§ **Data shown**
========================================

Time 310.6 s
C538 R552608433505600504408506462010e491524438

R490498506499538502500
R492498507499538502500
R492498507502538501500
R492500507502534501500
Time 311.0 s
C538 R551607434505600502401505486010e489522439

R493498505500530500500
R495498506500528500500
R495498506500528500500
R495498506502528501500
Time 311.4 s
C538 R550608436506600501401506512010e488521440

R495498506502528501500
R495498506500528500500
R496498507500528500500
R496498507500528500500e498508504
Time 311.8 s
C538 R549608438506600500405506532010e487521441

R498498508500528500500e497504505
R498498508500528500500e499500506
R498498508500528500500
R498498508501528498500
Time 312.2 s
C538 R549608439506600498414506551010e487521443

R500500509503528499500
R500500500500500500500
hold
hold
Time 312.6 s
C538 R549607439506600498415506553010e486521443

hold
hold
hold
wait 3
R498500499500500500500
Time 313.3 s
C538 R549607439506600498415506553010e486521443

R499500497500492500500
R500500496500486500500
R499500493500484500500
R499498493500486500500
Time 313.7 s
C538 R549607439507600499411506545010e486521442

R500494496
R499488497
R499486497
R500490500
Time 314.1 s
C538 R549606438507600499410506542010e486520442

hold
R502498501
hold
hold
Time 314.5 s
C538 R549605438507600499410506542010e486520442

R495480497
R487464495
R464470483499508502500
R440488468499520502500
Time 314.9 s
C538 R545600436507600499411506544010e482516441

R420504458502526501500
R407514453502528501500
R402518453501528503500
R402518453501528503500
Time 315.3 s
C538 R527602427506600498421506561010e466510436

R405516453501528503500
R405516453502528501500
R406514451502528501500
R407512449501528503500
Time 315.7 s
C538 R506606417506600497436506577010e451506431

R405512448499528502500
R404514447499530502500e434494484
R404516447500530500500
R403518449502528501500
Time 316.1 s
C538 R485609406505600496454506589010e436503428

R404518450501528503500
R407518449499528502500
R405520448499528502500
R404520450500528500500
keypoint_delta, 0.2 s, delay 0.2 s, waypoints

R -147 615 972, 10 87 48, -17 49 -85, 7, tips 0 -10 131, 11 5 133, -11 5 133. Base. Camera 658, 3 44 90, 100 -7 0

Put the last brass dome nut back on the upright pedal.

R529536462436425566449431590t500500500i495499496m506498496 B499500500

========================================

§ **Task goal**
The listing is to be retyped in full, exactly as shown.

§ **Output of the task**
Time 310.6 s
C538 R552608433505600504408506462010e491524438

R490498506499538502500
R492498507499538502500
R492498507502538501500
R492500507502534501500
Time 311.0 s
C538 R551607434505600502401505486010e489522439

R493498505500530500500
R495498506500528500500
R495498506500528500500
R495498506502528501500
Time 311.4 s
C538 R550608436506600501401506512010e488521440

R495498506502528501500
R495498506500528500500
R496498507500528500500
R496498507500528500500e498508504
Time 311.8 s
C538 R549608438506600500405506532010e487521441

R498498508500528500500e497504505
R498498508500528500500e499500506
R498498508500528500500
R498498508501528498500
Time 312.2 s
C538 R549608439506600498414506551010e487521443

R500500509503528499500
R500500500500500500500
hold
hold
Time 312.6 s
C538 R549607439506600498415506553010e486521443

hold
hold
hold
wait 3
R498500499500500500500
Time 313.3 s
C538 R549607439506600498415506553010e486521443

R499500497500492500500
R500500496500486500500
R499500493500484500500
R499498493500486500500
Time 313.7 s
C538 R549607439507600499411506545010e486521442

R500494496
R499488497
R499486497
R500490500
Time 314.1 s
C538 R549606438507600499410506542010e486520442

hold
R502498501
hold
hold
Time 314.5 s
C538 R549605438507600499410506542010e486520442

R495480497
R487464495
R464470483499508502500
R440488468499520502500
Time 314.9 s
C538 R545600436507600499411506544010e482516441

R420504458502526501500
R407514453502528501500
R402518453501528503500
R402518453501528503500
Time 315.3 s
C538 R527602427506600498421506561010e466510436

R405516453501528503500
R405516453502528501500
R406514451502528501500
R407512449501528503500
Time 315.7 s
C538 R506606417506600497436506577010e451506431

R405512448499528502500
R404514447499530502500e434494484
R404516447500530500500
R403518449502528501500
Time 316.1 s
C538 R485609406505600496454506589010e436503428

R404518450501528503500
R407518449499528502500
R405520448499528502500
R404520450500528500500
keypoint_delta, 0.2 s, delay 0.2 s, waypoints

R -147 615 972, 10 87 48, -17 49 -85, 7, tips 0 -10 131, 11 5 133, -11 5 133. Base. Camera 658, 3 44 90, 100 -7 0

Put the last brass dome nut back on the upright pedal.

R529536462436425566449431590t500500500i495499496m506498496 B499500500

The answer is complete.